I have seen thousands of horror films, but I do not recall a single one which begins, in quite a matter-of-fact-way, with the decapitation of a child (not explicitly shown, fortunately). That really got my attention.
A group of three film students visit a mental hospital in order to film a patient who is considered a witch, and based on a clue she provides seek out a remote hamlet. Once there, they find it to be inhabited by very strange residents and end up facing a horror far beyond anything they imagined...
It turns out that DACHRA, evidently Tunisia's first horror film, is very good at amplifying horror by presenting it in a mundane way, yet at the same time it oozes with atmosphere. Judging by the scarcity of horror movies which are successful in their attempts to do that, this is a credit to the film.

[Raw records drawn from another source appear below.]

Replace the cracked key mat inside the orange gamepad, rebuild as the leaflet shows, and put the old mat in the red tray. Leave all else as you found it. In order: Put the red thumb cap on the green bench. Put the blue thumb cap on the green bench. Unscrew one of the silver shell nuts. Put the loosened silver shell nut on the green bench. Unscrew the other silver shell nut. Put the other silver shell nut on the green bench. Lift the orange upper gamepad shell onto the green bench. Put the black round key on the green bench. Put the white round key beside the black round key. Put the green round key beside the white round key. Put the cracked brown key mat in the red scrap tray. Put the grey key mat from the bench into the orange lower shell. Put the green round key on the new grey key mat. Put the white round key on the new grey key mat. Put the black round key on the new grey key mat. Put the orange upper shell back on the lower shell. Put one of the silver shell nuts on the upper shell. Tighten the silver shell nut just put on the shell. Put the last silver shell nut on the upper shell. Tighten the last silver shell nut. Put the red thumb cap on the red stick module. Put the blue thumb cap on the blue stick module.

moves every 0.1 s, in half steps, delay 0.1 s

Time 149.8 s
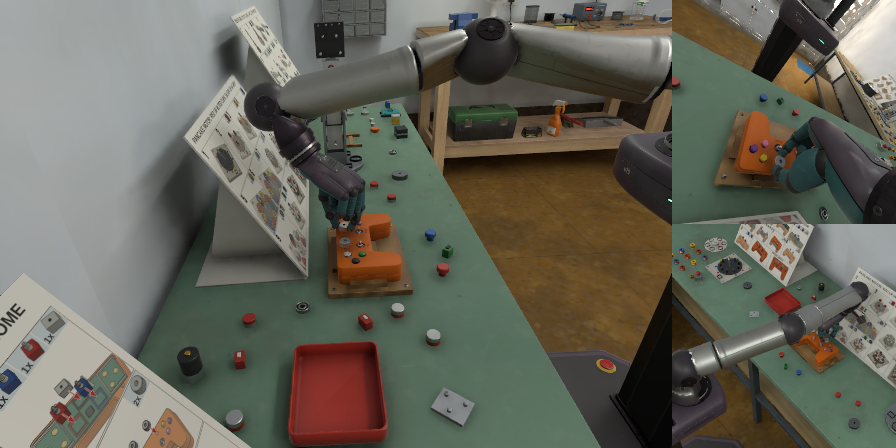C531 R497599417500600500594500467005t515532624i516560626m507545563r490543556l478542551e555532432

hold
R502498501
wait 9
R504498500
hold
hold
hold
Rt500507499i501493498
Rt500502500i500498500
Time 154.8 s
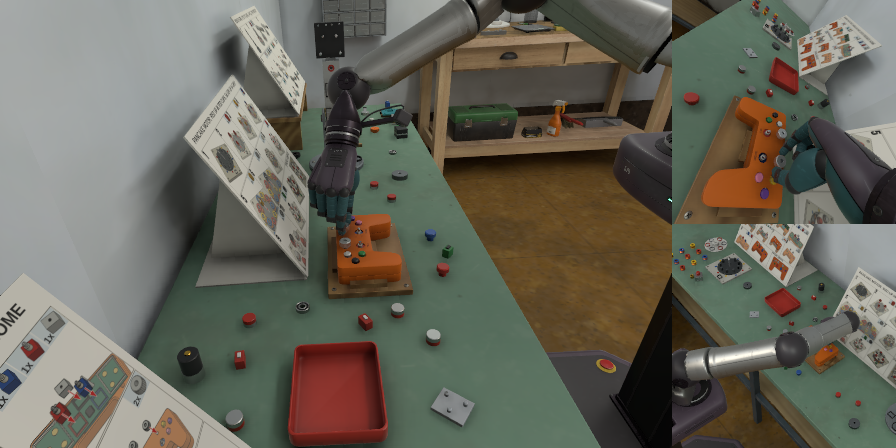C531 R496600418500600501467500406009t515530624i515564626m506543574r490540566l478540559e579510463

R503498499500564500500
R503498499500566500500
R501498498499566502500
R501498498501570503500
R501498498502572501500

Also, I loved the feistiness of the female leader of the group during the interview with the hospital director. Unfortunately, by the end of the movie, her character has undergone an arc for the worse. In fact, the development of the characters and the poor choices they make are the weakest aspects of the movie. They fail to provide critical information to each other, they seem unreasonably unconcerned with the increasingly unsettling events they witness until there is no room left for ambiguity, and shortly before the end there is a twist which seems too implausible because it was not set up properly (for example, the twist contradicts the seeming surprise of one of the characters when he discovers they have been filmed while sleeping).
These flaws do not completely mitigate the strengths of the movie, they just reduce what could have been a great horror film to merely a good one. On a final note, DACHRA feels strongly like a found footage (FF) film without being one. As a FF fan, I appreciated the ambience.